A còzza tarandìne jè bbèdda assèje

a vìte sus’a ‘nu bànghe d’a marìne

e te ‘’nnamuère

po’ l’àpre, t’a mànge e jè ‘nu decrìje

jè averamènd’òre d’u paravìse ca jè Tàrde

ce dìce ca no’nge ’a canòsce jè ‘nu busciàrde

o vo cu fàce sulamènde ‘na lùffe

Indr’a tùtt‘u mùnne sàpene ‘u sapòre

l’addòre de ‘stu besciù

tu’ arrìve ‘nzìcca-‘nzìcche a ‘na lambàre

o ‘ngàt’a duàne e ‘nu giuvenòtte ‘nzìste

lùcchele: “Na, assàggele, sta delìzzie”

e tu se no l’assàgge t’a cumbessàre

So’ ‘nguraddàte,’ ste còzze,

uàrdele, lìscele, attaccàt’angor’a zòche

sus’a ‘nu pundìle de Màre Pìcce

M’hàgghi’abbuffàte de còzze quànne stàve a Tàrde

Ògne mercrudìe scève a via Garebbàlde

apprìesse a ‘n’amiche pressòre de tagliàne

e da lundàne sendève ggià ‘a vòsce de Memime Micoli

“’A vuè pruvà’ ‘na còzze? Mène, ca te prìesce ‘a vòcche”

e ‘u furastìere facève sìne cu ‘a càpe, surredènne

Je e l’amìche ca se mundevàve Mandrille

no’nge ne facèveme prià’

Memine le teneve indr’a ‘nu gruèsse piàtte cuppùte, de crète

nu mundòne, c’addacquàve

le pegghiàve, l’aprève e allungàv’a màne

decènne: “Sìende ce amòre ca te dè’ ‘sta còzze”

mìenze chile appedùne, cu ‘nguàrche spuènze

na decìne de còzze pelòse, ddò’ nùce

tret’o quàtte vònghele, ‘nu pàre de rìcce

e ‘nu cannelìcchie

Mandrille le scè spizzecàve pùre sott’u spetàle vècchie

ca stàv’a le spàdde de via D’Aquine

A còzza tarandìne jè ‘nu tresòre

pùr’u nòme, còzze, m’ènghie ‘u còre

arruccàte accùme stòche

indr’a ‘na cetàte ca no’nge jè a mèje

e no’nge ve cònde ‘u spiùle ca m’avène

Mò m’addumànne, mangupàte

Hònne fàtte ‘u munumènd‘o cavàdde, ‘o ciùcce, o càne

peffin‘a sègge

peccè no’nge ‘u vo’ cu fàcene pur’a còzze

ca jè ‘u capetàle de Tàrde?

Mettìmele ‘na ‘zegne a ‘ngòrchie vànne

macàre mmìenz’a Rotònne

mbàcce ‘o palàzze d’u Guvèrne.

                                              

UN MONUMENTO DELLA COZZA TARANTINA A TARANTO

UNA PROPOSTA DA ACCOGLIERE SIMILMENTE ALL’INIZIATIVA DEL COMUNE MODENESE

Castelfranco Emilia dedica un monumento al ‘tortellino’

Castelfranco Emilia, lungo la via Emilia fra Modena e Bologna, è la ‘patria’ del tortellino: nonostante le eterne rivalità fra le Due Torri e la Ghirlandina, la leggenda racconta che qui nacque la pasta che è emblema dell’Emilia. E proprio per celebrare questa sua lunga tradizione culinaria, la città di Castelfranco ha dedicato un monumento al tortellino tradizionale, in piazza Aldo Moro. 
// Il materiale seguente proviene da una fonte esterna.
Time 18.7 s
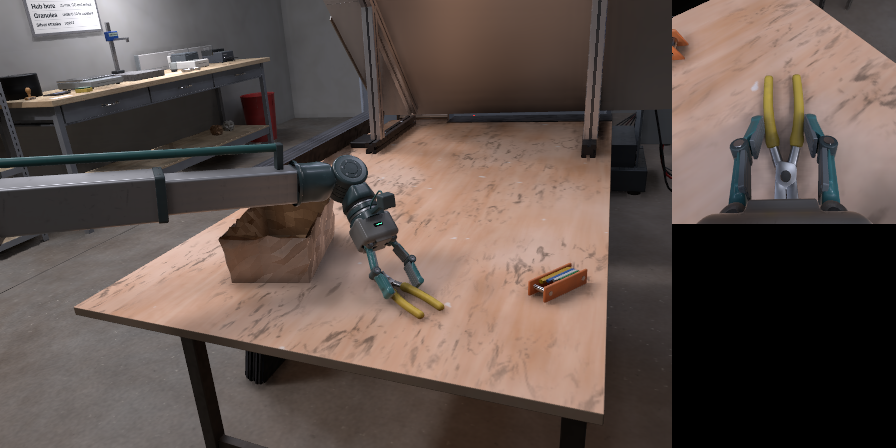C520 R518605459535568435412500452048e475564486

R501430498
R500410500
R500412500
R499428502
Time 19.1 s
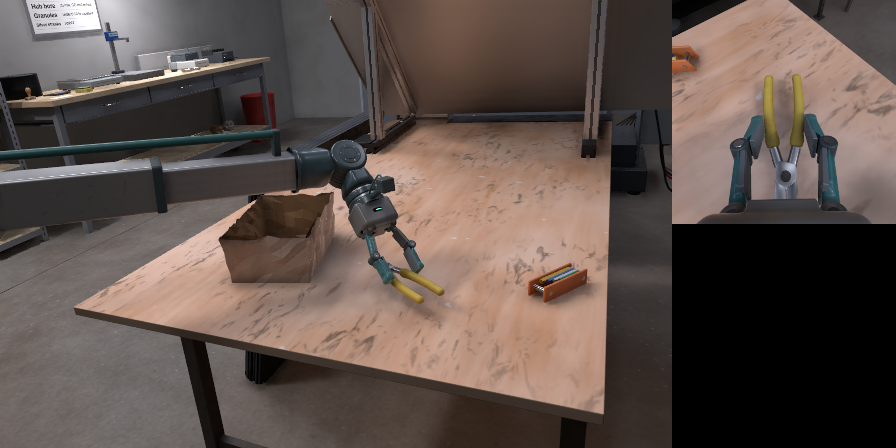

L’opera è firmata dallo scultore Giovanni Ferrari di Pavullo.  

Nel bronzo è stata rappresentata la ‘famosa’ scena della genesi del tortellino, celebrata anche dal poeta Alessandro Tassoni: si narra infatti che il tortellino sia stato ideato all’osteria Corona di Castelfranco, dall’oste che aveva spiato l’ombelico di una bella signora, ospite della sua locanda. Il monumento raffigura quindi il curioso gestore dell’osteria che sbircia, attraverso un ideale buco della serratura, la bella dama che si sta spogliando: al centro sta il tortellino, re della tavola di Castelfranco e di tutta la regione. Le sculture sono incastonate in una fontana.